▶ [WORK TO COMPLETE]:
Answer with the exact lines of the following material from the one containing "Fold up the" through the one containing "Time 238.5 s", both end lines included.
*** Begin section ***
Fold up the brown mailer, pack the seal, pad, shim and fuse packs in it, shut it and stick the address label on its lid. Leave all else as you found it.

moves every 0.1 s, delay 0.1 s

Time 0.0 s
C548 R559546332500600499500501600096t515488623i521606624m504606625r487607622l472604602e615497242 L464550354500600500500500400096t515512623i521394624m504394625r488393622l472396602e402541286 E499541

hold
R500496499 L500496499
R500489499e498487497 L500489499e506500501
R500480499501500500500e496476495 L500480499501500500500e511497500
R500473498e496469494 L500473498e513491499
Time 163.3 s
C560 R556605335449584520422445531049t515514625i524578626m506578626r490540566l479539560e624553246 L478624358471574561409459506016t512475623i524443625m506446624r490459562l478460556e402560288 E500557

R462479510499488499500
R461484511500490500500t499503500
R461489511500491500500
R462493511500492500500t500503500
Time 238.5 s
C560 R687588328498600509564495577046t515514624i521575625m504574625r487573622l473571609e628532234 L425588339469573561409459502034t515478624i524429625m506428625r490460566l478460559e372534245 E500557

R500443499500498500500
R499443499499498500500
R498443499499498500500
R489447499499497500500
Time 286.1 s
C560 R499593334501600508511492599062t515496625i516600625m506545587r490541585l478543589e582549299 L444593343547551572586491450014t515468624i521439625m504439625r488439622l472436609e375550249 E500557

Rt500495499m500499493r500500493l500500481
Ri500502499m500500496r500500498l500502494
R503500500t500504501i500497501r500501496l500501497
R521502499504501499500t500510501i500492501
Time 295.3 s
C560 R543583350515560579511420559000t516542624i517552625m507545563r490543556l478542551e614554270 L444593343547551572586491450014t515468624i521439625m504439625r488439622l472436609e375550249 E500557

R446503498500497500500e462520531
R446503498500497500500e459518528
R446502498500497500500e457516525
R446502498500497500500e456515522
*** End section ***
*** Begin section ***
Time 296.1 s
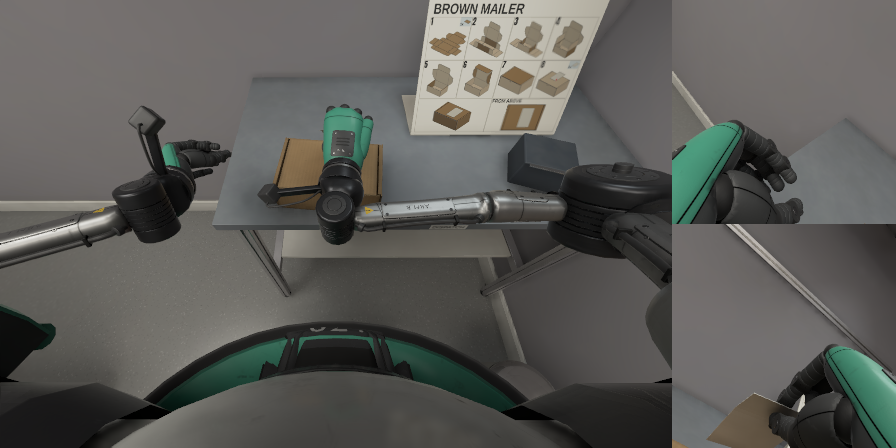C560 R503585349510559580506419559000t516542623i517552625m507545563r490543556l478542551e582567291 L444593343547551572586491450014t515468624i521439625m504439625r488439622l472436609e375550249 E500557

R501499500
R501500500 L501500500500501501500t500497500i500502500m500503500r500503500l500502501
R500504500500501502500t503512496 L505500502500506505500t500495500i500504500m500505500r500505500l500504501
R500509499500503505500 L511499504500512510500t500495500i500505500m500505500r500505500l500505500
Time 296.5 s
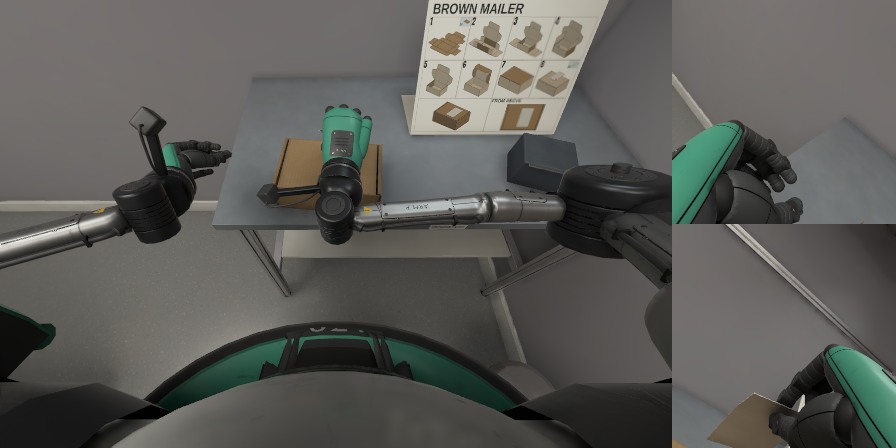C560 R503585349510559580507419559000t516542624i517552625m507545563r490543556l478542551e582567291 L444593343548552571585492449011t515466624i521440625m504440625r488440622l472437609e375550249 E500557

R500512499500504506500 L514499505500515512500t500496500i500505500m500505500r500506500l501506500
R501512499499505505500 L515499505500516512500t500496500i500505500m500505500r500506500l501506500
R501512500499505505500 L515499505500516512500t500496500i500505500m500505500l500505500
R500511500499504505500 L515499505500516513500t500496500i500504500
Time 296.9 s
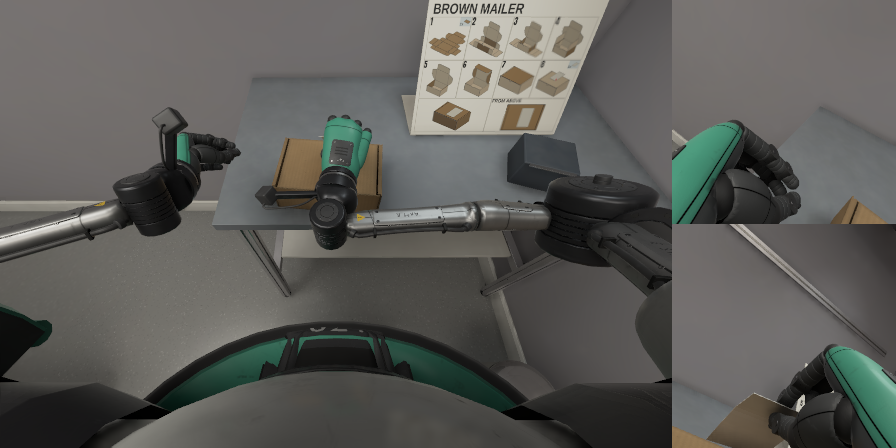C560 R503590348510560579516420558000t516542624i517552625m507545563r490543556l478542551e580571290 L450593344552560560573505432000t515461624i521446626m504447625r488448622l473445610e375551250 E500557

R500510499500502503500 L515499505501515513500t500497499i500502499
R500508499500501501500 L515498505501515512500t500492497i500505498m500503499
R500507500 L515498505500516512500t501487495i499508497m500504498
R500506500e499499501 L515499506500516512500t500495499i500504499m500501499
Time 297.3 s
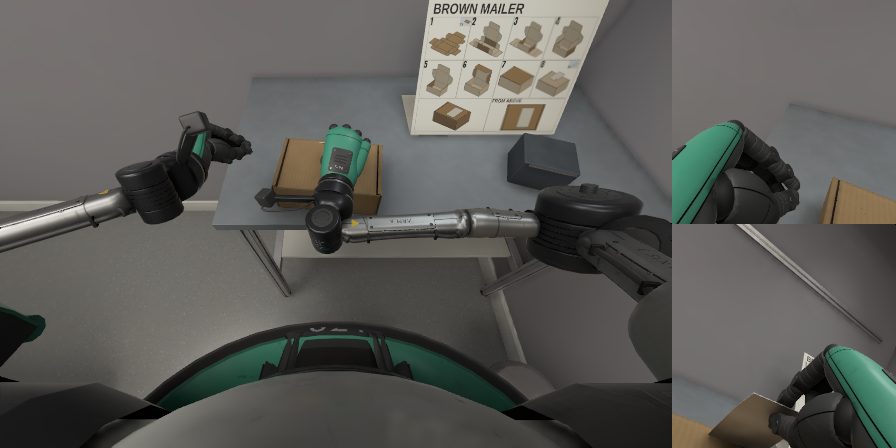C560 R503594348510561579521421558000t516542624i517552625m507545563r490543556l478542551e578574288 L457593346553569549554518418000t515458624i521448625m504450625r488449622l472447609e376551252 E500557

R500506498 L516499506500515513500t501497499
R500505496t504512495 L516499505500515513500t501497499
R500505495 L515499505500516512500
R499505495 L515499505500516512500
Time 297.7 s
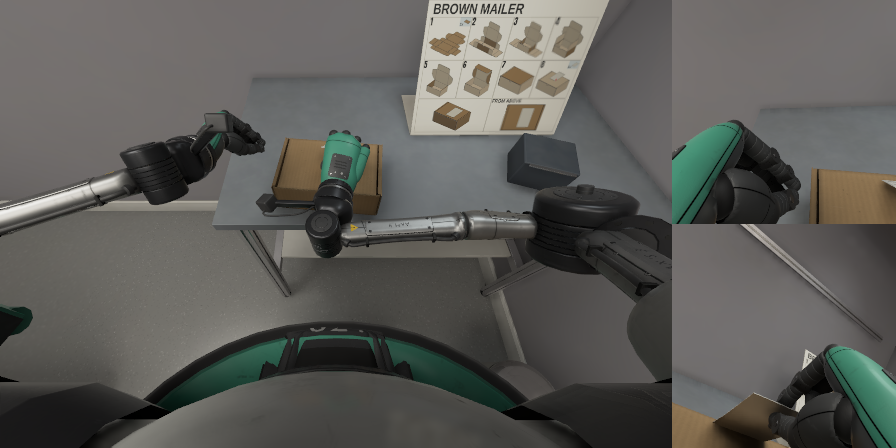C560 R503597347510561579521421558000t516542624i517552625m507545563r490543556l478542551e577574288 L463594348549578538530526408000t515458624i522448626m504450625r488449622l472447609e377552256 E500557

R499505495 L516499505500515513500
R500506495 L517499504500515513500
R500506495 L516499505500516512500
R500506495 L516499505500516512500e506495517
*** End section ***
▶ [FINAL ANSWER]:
Fold up the brown mailer, pack the seal, pad, shim and fuse packs in it, shut it and stick the address label on its lid. Leave all else as you found it.

moves every 0.1 s, delay 0.1 s

Time 0.0 s
C548 R559546332500600499500501600096t515488623i521606624m504606625r487607622l472604602e615497242 L464550354500600500500500400096t515512623i521394624m504394625r488393622l472396602e402541286 E499541

hold
R500496499 L500496499
R500489499e498487497 L500489499e506500501
R500480499501500500500e496476495 L500480499501500500500e511497500
R500473498e496469494 L500473498e513491499
Time 163.3 s
C560 R556605335449584520422445531049t515514625i524578626m506578626r490540566l479539560e624553246 L478624358471574561409459506016t512475623i524443625m506446624r490459562l478460556e402560288 E500557

R462479510499488499500
R461484511500490500500t499503500
R461489511500491500500
R462493511500492500500t500503500
Time 238.5 s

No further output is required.